In a short time, you’ll be on a MOM node and sent to your $HOME folder. Remember to cd to $WORK again, otherwise you can’t run aprun.

Once there, you can do things like running a likelihood test in 4 nodes:

aprun -n 4 ./HJCFIT/build/likelihood/test_likelihood

More on aprun here.

See other kinds of ARCHER queues here.

Copying files to and from ARCHER

You might need to copy files to/from ARCHER. This can be done via scp, for example. See ARCHER’s documentation.

Note that if you are on a Windows machine and want to run scp from the command line, you can use chocolatey and install it like this:

choco install win32-openssh

Virtualenvs on archer.

When running Anaconda python in a virtual env you may see something like.

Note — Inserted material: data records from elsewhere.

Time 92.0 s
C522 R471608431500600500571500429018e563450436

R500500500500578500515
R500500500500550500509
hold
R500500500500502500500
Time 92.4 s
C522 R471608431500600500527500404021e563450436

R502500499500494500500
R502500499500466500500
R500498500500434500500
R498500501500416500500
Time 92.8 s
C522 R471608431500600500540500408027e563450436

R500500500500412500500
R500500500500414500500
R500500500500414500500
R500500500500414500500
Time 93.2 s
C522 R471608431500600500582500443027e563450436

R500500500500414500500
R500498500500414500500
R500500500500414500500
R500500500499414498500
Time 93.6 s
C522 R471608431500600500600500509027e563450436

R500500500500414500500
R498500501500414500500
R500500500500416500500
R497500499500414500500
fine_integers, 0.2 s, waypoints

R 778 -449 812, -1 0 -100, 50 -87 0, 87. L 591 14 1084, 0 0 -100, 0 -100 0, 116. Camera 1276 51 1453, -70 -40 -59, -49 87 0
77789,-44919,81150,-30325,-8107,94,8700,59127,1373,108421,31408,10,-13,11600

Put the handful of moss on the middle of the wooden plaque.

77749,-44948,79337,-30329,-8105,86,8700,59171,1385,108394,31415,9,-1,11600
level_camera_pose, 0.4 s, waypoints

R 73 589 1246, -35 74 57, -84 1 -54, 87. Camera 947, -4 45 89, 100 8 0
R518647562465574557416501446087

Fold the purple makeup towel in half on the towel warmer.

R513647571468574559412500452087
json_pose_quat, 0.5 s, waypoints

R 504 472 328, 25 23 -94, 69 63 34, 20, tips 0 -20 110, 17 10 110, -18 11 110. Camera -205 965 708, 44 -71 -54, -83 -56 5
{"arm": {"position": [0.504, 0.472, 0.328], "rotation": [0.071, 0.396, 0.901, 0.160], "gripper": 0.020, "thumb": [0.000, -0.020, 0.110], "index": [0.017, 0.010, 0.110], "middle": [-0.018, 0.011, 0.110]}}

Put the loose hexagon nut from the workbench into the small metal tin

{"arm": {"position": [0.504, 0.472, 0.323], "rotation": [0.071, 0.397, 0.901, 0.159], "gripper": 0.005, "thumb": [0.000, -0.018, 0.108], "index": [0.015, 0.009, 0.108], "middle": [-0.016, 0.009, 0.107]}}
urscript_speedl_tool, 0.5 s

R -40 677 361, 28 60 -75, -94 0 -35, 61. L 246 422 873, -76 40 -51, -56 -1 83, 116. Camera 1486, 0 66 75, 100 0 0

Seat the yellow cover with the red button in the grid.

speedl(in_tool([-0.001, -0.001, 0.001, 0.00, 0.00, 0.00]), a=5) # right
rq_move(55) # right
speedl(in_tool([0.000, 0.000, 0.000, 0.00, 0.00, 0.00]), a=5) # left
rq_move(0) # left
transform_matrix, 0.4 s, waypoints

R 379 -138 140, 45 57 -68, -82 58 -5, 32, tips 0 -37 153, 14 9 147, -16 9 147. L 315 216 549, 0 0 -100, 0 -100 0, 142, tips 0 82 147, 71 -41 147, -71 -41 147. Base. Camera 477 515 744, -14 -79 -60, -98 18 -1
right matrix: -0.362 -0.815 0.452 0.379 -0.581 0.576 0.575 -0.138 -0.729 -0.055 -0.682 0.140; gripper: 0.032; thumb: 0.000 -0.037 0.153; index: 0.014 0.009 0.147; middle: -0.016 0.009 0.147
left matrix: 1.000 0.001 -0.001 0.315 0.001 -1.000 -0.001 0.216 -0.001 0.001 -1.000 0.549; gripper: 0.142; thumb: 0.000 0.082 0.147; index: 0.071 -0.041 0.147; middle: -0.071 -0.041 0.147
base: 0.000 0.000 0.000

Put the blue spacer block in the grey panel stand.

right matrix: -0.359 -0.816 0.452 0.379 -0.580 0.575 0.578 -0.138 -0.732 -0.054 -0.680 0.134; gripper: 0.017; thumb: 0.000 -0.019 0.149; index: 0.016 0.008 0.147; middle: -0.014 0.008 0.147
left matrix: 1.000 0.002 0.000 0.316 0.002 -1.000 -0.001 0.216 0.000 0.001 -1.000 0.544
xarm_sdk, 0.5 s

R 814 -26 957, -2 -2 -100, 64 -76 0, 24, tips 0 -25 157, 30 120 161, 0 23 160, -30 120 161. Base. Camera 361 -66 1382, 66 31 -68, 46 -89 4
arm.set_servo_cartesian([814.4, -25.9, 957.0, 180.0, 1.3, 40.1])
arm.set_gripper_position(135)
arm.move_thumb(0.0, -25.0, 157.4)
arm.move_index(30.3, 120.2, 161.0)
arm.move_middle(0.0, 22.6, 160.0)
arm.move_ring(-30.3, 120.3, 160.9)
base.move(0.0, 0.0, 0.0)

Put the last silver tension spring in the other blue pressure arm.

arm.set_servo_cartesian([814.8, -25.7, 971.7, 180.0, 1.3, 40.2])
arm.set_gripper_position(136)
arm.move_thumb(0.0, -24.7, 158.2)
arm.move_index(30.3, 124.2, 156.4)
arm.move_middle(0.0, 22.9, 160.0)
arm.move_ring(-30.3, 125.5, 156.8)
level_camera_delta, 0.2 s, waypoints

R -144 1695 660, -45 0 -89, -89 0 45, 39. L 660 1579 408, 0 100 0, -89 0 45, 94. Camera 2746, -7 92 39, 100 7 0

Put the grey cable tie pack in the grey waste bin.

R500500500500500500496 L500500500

python: error while loading shared libraries: libpython3.5m.so.1.0: cannot open shared object file: No such file or directory

This happens because aprun copies python to the compute node. It breaks because the r path to libpython3.5m.so.1.0 is is defined as $ORIGIN/../lib/ and the linker resolves $ORIGIN to the directory where the executable is installed. You can prevent aprun from coping the executable by passing -b to it (see the aprun man page) Alternatively you can set LD_LIBRARY_PATH to help python find the library.